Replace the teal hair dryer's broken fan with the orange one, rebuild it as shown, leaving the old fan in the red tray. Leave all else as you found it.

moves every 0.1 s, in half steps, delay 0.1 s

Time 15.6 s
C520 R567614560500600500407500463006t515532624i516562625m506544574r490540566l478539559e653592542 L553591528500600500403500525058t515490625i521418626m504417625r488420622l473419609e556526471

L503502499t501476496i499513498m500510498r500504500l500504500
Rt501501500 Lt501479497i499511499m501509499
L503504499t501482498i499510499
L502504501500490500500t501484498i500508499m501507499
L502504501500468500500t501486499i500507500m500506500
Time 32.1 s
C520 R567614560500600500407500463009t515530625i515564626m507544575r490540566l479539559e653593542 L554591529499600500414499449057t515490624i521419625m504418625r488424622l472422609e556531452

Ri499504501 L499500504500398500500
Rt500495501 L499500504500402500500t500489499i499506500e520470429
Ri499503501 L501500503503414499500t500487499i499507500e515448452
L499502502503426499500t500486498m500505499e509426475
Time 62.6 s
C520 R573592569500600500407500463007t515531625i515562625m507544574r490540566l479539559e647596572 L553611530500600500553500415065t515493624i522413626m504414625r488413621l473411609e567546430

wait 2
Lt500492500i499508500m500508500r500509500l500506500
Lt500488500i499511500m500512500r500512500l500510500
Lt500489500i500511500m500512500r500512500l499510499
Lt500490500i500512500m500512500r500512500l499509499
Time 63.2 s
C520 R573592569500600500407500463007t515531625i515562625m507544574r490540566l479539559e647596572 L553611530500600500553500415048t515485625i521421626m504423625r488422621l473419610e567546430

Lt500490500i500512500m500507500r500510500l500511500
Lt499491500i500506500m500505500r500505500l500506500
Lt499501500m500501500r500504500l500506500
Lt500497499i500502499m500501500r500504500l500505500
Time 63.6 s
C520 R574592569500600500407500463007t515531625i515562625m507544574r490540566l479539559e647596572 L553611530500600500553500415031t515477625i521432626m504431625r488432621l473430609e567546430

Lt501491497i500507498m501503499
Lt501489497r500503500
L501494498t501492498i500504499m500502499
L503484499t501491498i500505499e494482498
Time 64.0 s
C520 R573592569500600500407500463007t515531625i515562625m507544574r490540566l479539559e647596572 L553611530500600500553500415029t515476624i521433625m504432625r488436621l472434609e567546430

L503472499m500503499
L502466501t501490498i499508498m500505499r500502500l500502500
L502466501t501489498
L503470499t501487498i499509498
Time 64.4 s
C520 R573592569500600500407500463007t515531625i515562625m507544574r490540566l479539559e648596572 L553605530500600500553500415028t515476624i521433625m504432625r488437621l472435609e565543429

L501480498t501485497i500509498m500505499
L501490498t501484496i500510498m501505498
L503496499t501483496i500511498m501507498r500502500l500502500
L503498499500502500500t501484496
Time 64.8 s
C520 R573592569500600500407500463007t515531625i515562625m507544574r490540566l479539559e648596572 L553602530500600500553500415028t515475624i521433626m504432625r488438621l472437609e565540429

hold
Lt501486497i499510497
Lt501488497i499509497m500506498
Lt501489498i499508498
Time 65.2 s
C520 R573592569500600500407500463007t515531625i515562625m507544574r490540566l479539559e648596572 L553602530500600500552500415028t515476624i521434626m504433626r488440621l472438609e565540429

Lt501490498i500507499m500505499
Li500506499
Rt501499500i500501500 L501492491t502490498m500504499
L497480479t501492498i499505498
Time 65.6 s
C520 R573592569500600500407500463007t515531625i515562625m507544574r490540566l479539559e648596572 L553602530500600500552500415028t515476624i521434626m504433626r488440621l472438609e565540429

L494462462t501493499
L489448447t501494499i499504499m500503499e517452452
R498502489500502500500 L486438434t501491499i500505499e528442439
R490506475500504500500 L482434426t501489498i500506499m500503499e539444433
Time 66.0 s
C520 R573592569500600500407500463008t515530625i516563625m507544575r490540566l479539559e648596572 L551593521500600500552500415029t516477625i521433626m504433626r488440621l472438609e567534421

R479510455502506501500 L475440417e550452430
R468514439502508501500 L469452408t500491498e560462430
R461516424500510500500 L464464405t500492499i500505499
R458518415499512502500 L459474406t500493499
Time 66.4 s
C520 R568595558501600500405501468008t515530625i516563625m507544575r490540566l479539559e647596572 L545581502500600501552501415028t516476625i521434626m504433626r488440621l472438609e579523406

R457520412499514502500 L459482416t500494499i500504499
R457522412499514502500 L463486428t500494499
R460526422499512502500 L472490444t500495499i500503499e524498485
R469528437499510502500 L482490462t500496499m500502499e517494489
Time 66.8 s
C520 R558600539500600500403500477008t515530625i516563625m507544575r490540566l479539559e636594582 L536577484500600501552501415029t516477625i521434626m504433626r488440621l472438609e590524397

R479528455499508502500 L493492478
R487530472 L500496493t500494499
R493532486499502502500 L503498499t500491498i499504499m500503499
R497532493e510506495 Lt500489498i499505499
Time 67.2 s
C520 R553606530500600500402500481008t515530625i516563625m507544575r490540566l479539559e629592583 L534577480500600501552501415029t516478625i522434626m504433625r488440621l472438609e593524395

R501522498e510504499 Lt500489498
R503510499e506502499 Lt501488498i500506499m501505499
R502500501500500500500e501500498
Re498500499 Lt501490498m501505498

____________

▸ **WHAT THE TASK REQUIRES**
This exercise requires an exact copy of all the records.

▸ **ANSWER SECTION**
Replace the teal hair dryer's broken fan with the orange one, rebuild it as shown, leaving the old fan in the red tray. Leave all else as you found it.

moves every 0.1 s, in half steps, delay 0.1 s

Time 15.6 s
C520 R567614560500600500407500463006t515532624i516562625m506544574r490540566l478539559e653592542 L553591528500600500403500525058t515490625i521418626m504417625r488420622l473419609e556526471

L503502499t501476496i499513498m500510498r500504500l500504500
Rt501501500 Lt501479497i499511499m501509499
L503504499t501482498i499510499
L502504501500490500500t501484498i500508499m501507499
L502504501500468500500t501486499i500507500m500506500
Time 32.1 s
C520 R567614560500600500407500463009t515530625i515564626m507544575r490540566l479539559e653593542 L554591529499600500414499449057t515490624i521419625m504418625r488424622l472422609e556531452

Ri499504501 L499500504500398500500
Rt500495501 L499500504500402500500t500489499i499506500e520470429
Ri499503501 L501500503503414499500t500487499i499507500e515448452
L499502502503426499500t500486498m500505499e509426475
Time 62.6 s
C520 R573592569500600500407500463007t515531625i515562625m507544574r490540566l479539559e647596572 L553611530500600500553500415065t515493624i522413626m504414625r488413621l473411609e567546430

wait 2
Lt500492500i499508500m500508500r500509500l500506500
Lt500488500i499511500m500512500r500512500l500510500
Lt500489500i500511500m500512500r500512500l499510499
Lt500490500i500512500m500512500r500512500l499509499
Time 63.2 s
C520 R573592569500600500407500463007t515531625i515562625m507544574r490540566l479539559e647596572 L553611530500600500553500415048t515485625i521421626m504423625r488422621l473419610e567546430

Lt500490500i500512500m500507500r500510500l500511500
Lt499491500i500506500m500505500r500505500l500506500
Lt499501500m500501500r500504500l500506500
Lt500497499i500502499m500501500r500504500l500505500
Time 63.6 s
C520 R574592569500600500407500463007t515531625i515562625m507544574r490540566l479539559e647596572 L553611530500600500553500415031t515477625i521432626m504431625r488432621l473430609e567546430

Lt501491497i500507498m501503499
Lt501489497r500503500
L501494498t501492498i500504499m500502499
L503484499t501491498i500505499e494482498
Time 64.0 s
C520 R573592569500600500407500463007t515531625i515562625m507544574r490540566l479539559e647596572 L553611530500600500553500415029t515476624i521433625m504432625r488436621l472434609e567546430

L503472499m500503499
L502466501t501490498i499508498m500505499r500502500l500502500
L502466501t501489498
L503470499t501487498i499509498
Time 64.4 s
C520 R573592569500600500407500463007t515531625i515562625m507544574r490540566l479539559e648596572 L553605530500600500553500415028t515476624i521433625m504432625r488437621l472435609e565543429

L501480498t501485497i500509498m500505499
L501490498t501484496i500510498m501505498
L503496499t501483496i500511498m501507498r500502500l500502500
L503498499500502500500t501484496
Time 64.8 s
C520 R573592569500600500407500463007t515531625i515562625m507544574r490540566l479539559e648596572 L553602530500600500553500415028t515475624i521433626m504432625r488438621l472437609e565540429

hold
Lt501486497i499510497
Lt501488497i499509497m500506498
Lt501489498i499508498
Time 65.2 s
C520 R573592569500600500407500463007t515531625i515562625m507544574r490540566l479539559e648596572 L553602530500600500552500415028t515476624i521434626m504433626r488440621l472438609e565540429

Lt501490498i500507499m500505499
Li500506499
Rt501499500i500501500 L501492491t502490498m500504499
L497480479t501492498i499505498
Time 65.6 s
C520 R573592569500600500407500463007t515531625i515562625m507544574r490540566l479539559e648596572 L553602530500600500552500415028t515476624i521434626m504433626r488440621l472438609e565540429

L494462462t501493499
L489448447t501494499i499504499m500503499e517452452
R498502489500502500500 L486438434t501491499i500505499e528442439
R490506475500504500500 L482434426t501489498i500506499m500503499e539444433
Time 66.0 s
C520 R573592569500600500407500463008t515530625i516563625m507544575r490540566l479539559e648596572 L551593521500600500552500415029t516477625i521433626m504433626r488440621l472438609e567534421

R479510455502506501500 L475440417e550452430
R468514439502508501500 L469452408t500491498e560462430
R461516424500510500500 L464464405t500492499i500505499
R458518415499512502500 L459474406t500493499
Time 66.4 s
C520 R568595558501600500405501468008t515530625i516563625m507544575r490540566l479539559e647596572 L545581502500600501552501415028t516476625i521434626m504433626r488440621l472438609e579523406

R457520412499514502500 L459482416t500494499i500504499
R457522412499514502500 L463486428t500494499
R460526422499512502500 L472490444t500495499i500503499e524498485
R469528437499510502500 L482490462t500496499m500502499e517494489
Time 66.8 s
C520 R558600539500600500403500477008t515530625i516563625m507544575r490540566l479539559e636594582 L536577484500600501552501415029t516477625i521434626m504433626r488440621l472438609e590524397

R479528455499508502500 L493492478
R487530472 L500496493t500494499
R493532486499502502500 L503498499t500491498i499504499m500503499
R497532493e510506495 Lt500489498i499505499
Time 67.2 s
C520 R553606530500600500402500481008t515530625i516563625m507544575r490540566l479539559e629592583 L534577480500600501552501415029t516478625i522434626m504433625r488440621l472438609e593524395

R501522498e510504499 Lt500489498
R503510499e506502499 Lt501488498i500506499m501505499
R502500501500500500500e501500498
Re498500499 Lt501490498m501505498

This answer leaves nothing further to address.